Baru setelah 10 tahun di RSMH Pelembang ia kemudian menjadi pegawai dinas
pendidikan. Setelah itu ia juga sempat menjadi Dekan Fakultas Kedokteran
Universitas Sriwijaya. Hingga ia mendapatkan gelar Pofesor dan dikukuhkan
menjadi Guru Besar di Fakultas Kedokteran Universitas Sriwijaya dan pensiun
pada tahun 2009 lalu. Minatnya menjadi seorang sebagai pengajar diwarisi oleh
sang ayah. Sejak kecil
Profesor Rusdi tidak pernah secara formal menjadi seorang santri
namun sang ayah selalu mengajarkan berbagai hal layaknya sorang santri.

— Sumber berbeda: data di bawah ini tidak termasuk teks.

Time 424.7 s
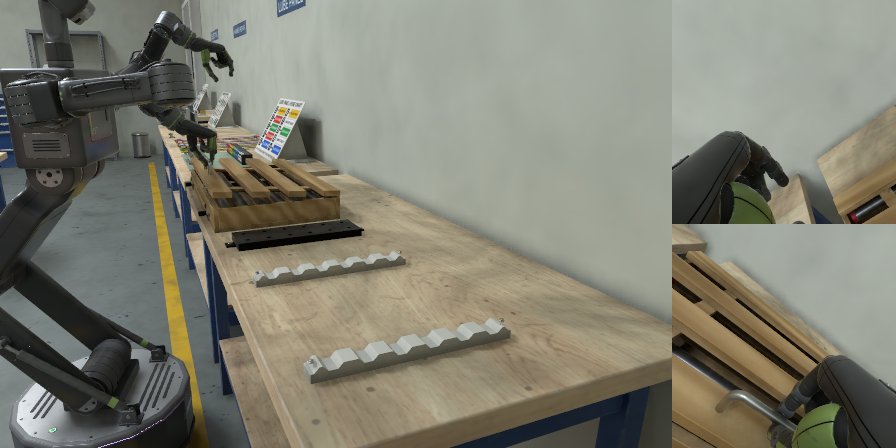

Profesor Rusdi bercerita suatu ketika ia bertengkar dengan temanya hingga
temanya gontai berlumur darah karena dilempar batu olehnya. Mengetahui hal itu
sang ayah lalu memberinya pelajaran, sambil dipukuli dengan ikat pinggang sang ayah
menasehatinya dengan hadis. Hal itulah yang paling teringat dalam benak
Profesor Rusdi. Saat ditanya pengalamanya selama menjadi dokter di RSMH, ia
menceritakan kisahnya saat menangani pasien anak yang ia beri salah obat. Efek kesalahan
obat kemudian membuat anak seketika menjadi lemas, orang tua sang anak lalu
panik saat itu juga. Profesor Rusdi sempat diancam akan ditusuk oleh orang tua
pasien. "Saya sudah hafal karakter orang Palembang, saat itu saya bisa
tangai." Ia mencoba menenangkan orang tua pasien. "Mari pak saya
antar ke rumah sakit, supaya bapak tidak ragu-ragu nanti akan langsung ditangani
dokter spesialis yang lain." kata Professor Rusdi saat berbicara dengan
orang tua pasien yang penuh amarah seketika tenang. Baginya pengalaman puluhan
tahun menjadi dokter bukan tanpa resiko ia ingat betul saat ada pasien yang
meninggal akibat salah penanganan darinya."waktu itu setiap hari ada 30
pasien yang harus saya tangani. Kalau ada salah penanganan akibat saya itu merupakan
resiko," begitu Profesor Rusdi beralasan.